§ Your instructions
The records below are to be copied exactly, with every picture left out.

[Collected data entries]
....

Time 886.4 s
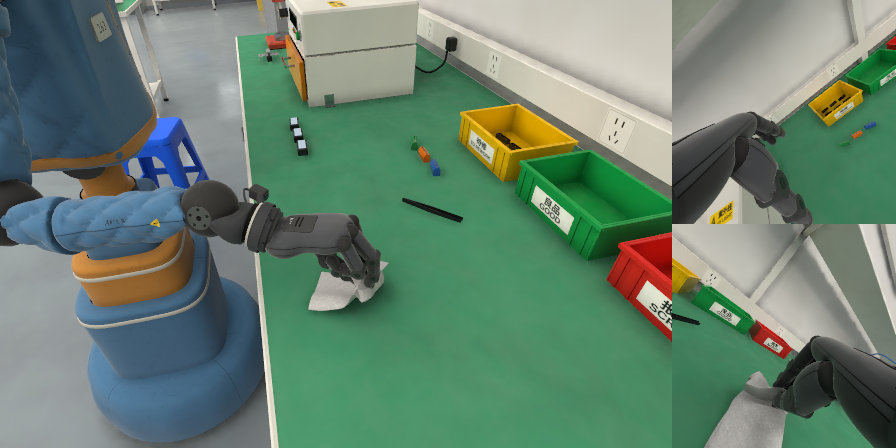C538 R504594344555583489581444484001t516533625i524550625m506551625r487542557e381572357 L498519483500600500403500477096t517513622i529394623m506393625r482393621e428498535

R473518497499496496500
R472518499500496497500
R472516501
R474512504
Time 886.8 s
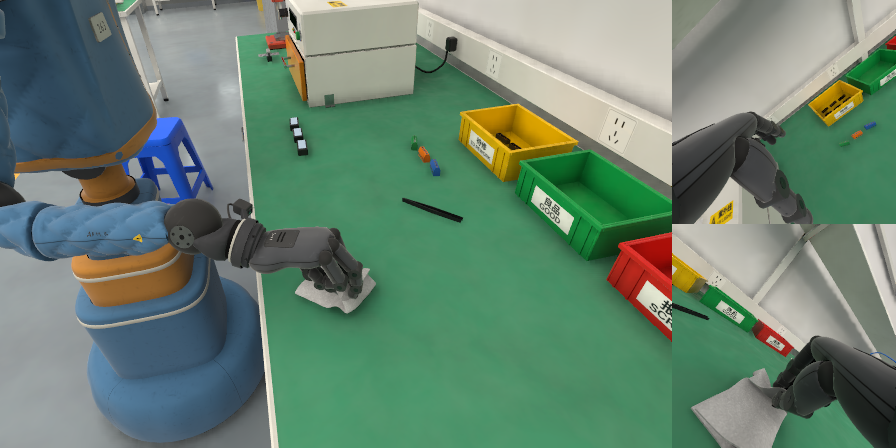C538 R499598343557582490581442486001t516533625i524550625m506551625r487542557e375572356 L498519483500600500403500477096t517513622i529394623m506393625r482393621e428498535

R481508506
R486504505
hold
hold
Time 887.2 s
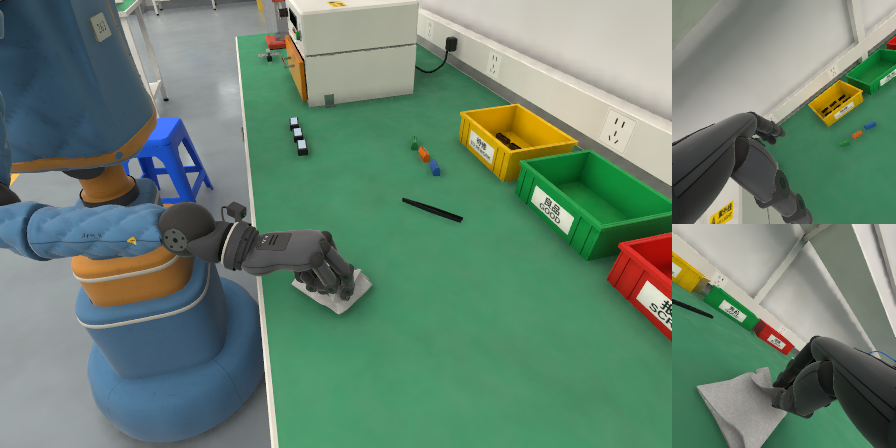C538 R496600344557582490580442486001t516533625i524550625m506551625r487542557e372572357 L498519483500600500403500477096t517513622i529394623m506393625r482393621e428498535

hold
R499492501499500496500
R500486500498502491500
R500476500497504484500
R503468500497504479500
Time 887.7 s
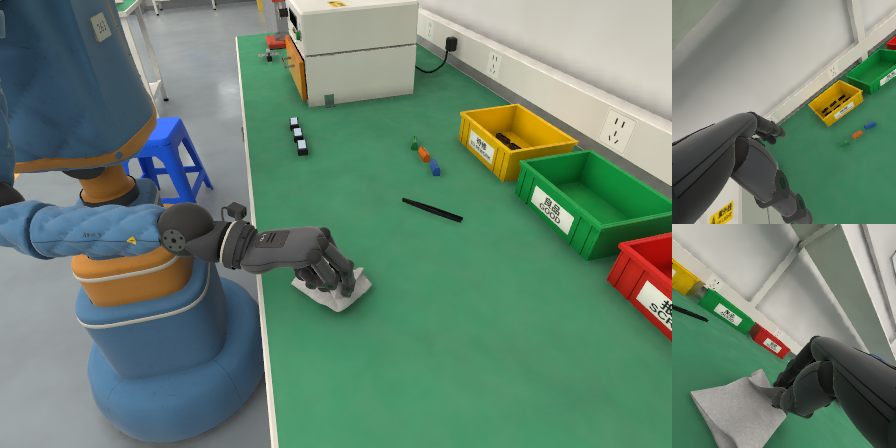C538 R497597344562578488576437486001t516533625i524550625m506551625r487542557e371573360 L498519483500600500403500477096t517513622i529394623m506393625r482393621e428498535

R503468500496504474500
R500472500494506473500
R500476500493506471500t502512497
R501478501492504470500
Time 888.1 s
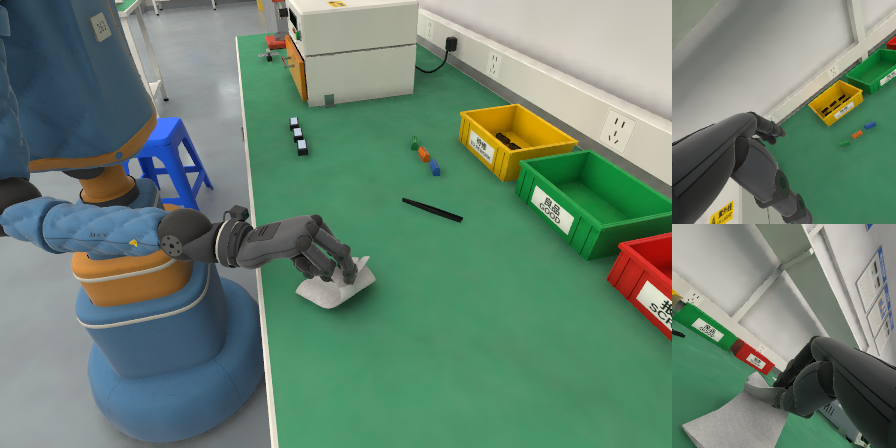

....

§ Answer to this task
Time 886.4 s
C538 R504594344555583489581444484001t516533625i524550625m506551625r487542557e381572357 L498519483500600500403500477096t517513622i529394623m506393625r482393621e428498535

R473518497499496496500
R472518499500496497500
R472516501
R474512504
Time 886.8 s
C538 R499598343557582490581442486001t516533625i524550625m506551625r487542557e375572356 L498519483500600500403500477096t517513622i529394623m506393625r482393621e428498535

R481508506
R486504505
hold
hold
Time 887.2 s
C538 R496600344557582490580442486001t516533625i524550625m506551625r487542557e372572357 L498519483500600500403500477096t517513622i529394623m506393625r482393621e428498535

hold
R499492501499500496500
R500486500498502491500
R500476500497504484500
R503468500497504479500
Time 887.7 s
C538 R497597344562578488576437486001t516533625i524550625m506551625r487542557e371573360 L498519483500600500403500477096t517513622i529394623m506393625r482393621e428498535

R503468500496504474500
R500472500494506473500
R500476500493506471500t502512497
R501478501492504470500
Time 888.1 s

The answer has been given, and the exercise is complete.